Desde su punto de vista, eso puede estar asociado al tamaño del mercado y a las prácticas comerciales que quieren imponer los productores en origen. Eso hace que generalmente los importadores uruguayos tengan algún tipo de integración con esos productores, y contratos que muchas veces son firmados bajo marcos legales externos.

Una segunda explicación podría vincularse con el origen de los productos y la cuantía de los aranceles. Sin embargo, el trabajo no encontró que sea un factor relevante para explicar diferencias de costos.

Y una tercera explicación es  que la presencia de un distribuidor exclusivo en la mayoría de los productos importados analizados “limita” en la práctica una mayor competencia intramarca. Eso podría favorecer niveles de precios más elevados.

Diego Battiste Supermercado en Uruguay. (Foto archivo)

Posibles soluciones

Entre las posibles soluciones que se podrían arbitrar entre privados para resolver estos problemas, Oddone señaló a la competencia entre marcas.

El supermercado local podría sustituir el producto de la distribución exclusiva por la importación de otro similar de otro productor y de menor precio (competencia intermarca).

Pero en este caso no sería una alternativa viable, ya que en los productos importados que se analizaron existen preferencias importantes  de los consumidores por determinadas marcas, con relativa independencia de su precio y de la existencia de sustitutos.

La segunda solución sería la importación directa por parte del supermercado.

En los rubros analizados  no se encontró que exista este tipo de vínculo. Según dijo Oddone, posiblemente el tamaño del mercado haga que el productor quiera concentrarse en negociar con un único agente.

Otra alternativa podría ser la importación paralela, es decir que un supermercado importara productos desde otro supermercado del mundo. Pero esto solo funciona cuando la diferencia de precios es grande, y además presenta otras dificultades prácticas.

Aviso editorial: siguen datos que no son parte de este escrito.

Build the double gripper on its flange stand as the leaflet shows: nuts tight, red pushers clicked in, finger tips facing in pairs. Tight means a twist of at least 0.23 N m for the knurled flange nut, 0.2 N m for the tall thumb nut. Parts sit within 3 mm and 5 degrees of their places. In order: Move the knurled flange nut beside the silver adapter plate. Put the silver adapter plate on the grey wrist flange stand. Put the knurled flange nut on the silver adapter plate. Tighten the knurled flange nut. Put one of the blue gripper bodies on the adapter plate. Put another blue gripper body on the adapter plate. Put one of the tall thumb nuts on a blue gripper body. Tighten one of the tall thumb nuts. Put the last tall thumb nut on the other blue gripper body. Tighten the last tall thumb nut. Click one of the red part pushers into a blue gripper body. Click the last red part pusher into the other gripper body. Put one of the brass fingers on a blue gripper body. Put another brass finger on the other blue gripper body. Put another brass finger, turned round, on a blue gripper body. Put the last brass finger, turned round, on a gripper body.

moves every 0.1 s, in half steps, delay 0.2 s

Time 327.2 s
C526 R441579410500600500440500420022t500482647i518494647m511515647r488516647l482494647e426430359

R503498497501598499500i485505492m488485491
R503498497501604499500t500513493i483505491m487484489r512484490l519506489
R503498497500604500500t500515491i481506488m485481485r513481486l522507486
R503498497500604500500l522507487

Acciones para promover mayor competencia

El economista sugirió dos recomendaciones respecto a lo que se podría hacer del lado de las políticas públicas. Una son cambios en la regulación sanitaria para habilitar las importaciones. Hoy el importador debe presentar un dosier con información técnica que posee exclusivamente el fabricante de origen.  En ese sentido, Oddone explicó que las prácticas de relacionamiento entre el productor y el distribuidor local, más la regulación que establece la legislación, en los hechos termina limitando la multiplicidad de registros. Y eso puede terminar siendo una barrera a la entrada para los importadores que no tienen vínculo con el fabricante.
También reconoció que en ese punto existe un dilema entre la política de protección de los derechos de propiedad intelectual del fabricante y el bienestar de los consumidores. Desde su punto de vista, una solución podría ser la instrumentación de algún tipo de flexibilización, donde el primer importador registre el producto y luego cualquier otro agente puede importarlo sin presentar dosier. Eso ameritaría también algún incentivo para el primer importador, como períodos de exclusividad o  exoneración de pago.
Además, consideró que la Comisión de Promoción y Defensa de la Competencia del MEF podría evaluar “con más profundidad” estos temas. Oddone recordó que en 2015 hubo una investigación del proceso de formación de precios en algunos de los mercados analizados en esta oportunidad por el estudio de CPA Ferrere, que no encontró evidencia sobre acuerdos colusorios por precios.
Sin embargo, dijo que esa vez la Comisión no analizó la existencia de prácticas o efectos de importación exclusiva. Tomando en cuenta que se trata de productos sensibles para la canasta de consumo y que en principio afectarían el nivel de precios, Oddone sugirió que la comisión podría evaluar la posibilidad de implementar medidas que “desestimularan prácticas y acuerdos que limitan la competencia”, por ejemplo, fomentando la competencia intramarca e inter-marca.

 

Los impactos en la medición del IPC

El estudio de CPA Ferrere también encontró que si los precios relevados para Argentina, Brasil o Chile se aplicaran a los productos elegidos y se ponderaran en la canasta de consumo de Uruguay -representan el 5,5% de la canasta total del Índice de Precios del Consumo (IPC)-, se producirían rebajas por una vez en el IPC de 1%. Eso tendría un efecto positivo desde el punto de vista del bienestar del consumidor.